The Accenture survey found 80 percent of global respondents expect to integrate blockchain into their organizations within the next three years with 93 percent of Dallas execs agreeing. The actual timing of integrating blockchain was spread out over that timeframe according to Dallas respondents. Only 5 percent reported integrating blockchain within the next year, 45 percent reported between one and two years, and 44 percent said between two and three years.

Fifty three percent of Dallas execs said blockchain and smart contract would be critical to their organizations over the next three years.


Accenture sees the internet of thinking as a complete overhaul of existing infrastructures by balancing cloud and edge computing with a renewed focus on hardware and an ultimate goal of delivering what the consultancy called “intelligence everywhere.” In practice, this means combining AI, extended reality experiences, robotics, and connected devices to meet business goals and overcome challenges.

The internet of thinking is something of a catch-all term that combines the range of emerging tech Accenture sees as being the most disruptive over the next three years.

The report outlines areas of business processes and strategy where companies should be placing internet of thinking efforts — from service design to infrastructure transformation to hardware considerations.
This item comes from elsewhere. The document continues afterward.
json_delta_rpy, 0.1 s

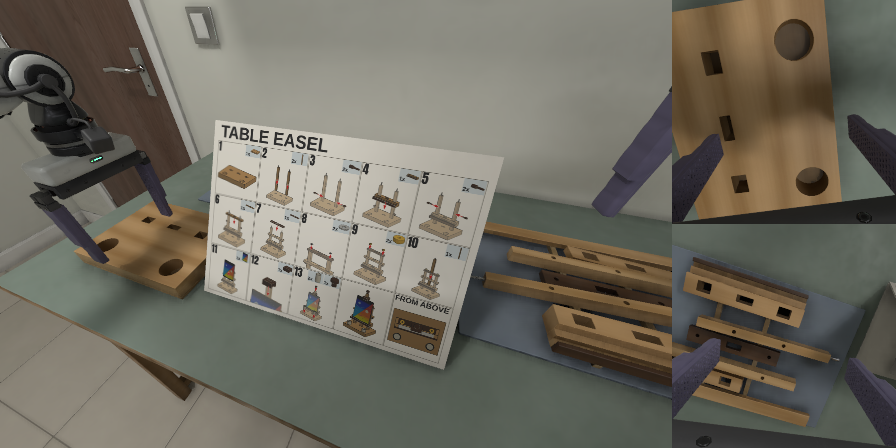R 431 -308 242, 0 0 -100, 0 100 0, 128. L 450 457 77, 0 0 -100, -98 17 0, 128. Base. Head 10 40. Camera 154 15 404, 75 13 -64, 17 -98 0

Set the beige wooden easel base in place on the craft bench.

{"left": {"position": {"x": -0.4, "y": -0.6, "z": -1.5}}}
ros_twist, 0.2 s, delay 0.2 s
The internet of thinking is something of a catch-all term that combines the range of emerging tech Accenture sees as being the most disruptive over the next three years. It defines the challenge facing business with not only a rapidly evolving technology environment from AI’s rapid advancement to fully virtual customer experiences, but also a changing business climate where the line between companies and consumers and how both interact continues to blur.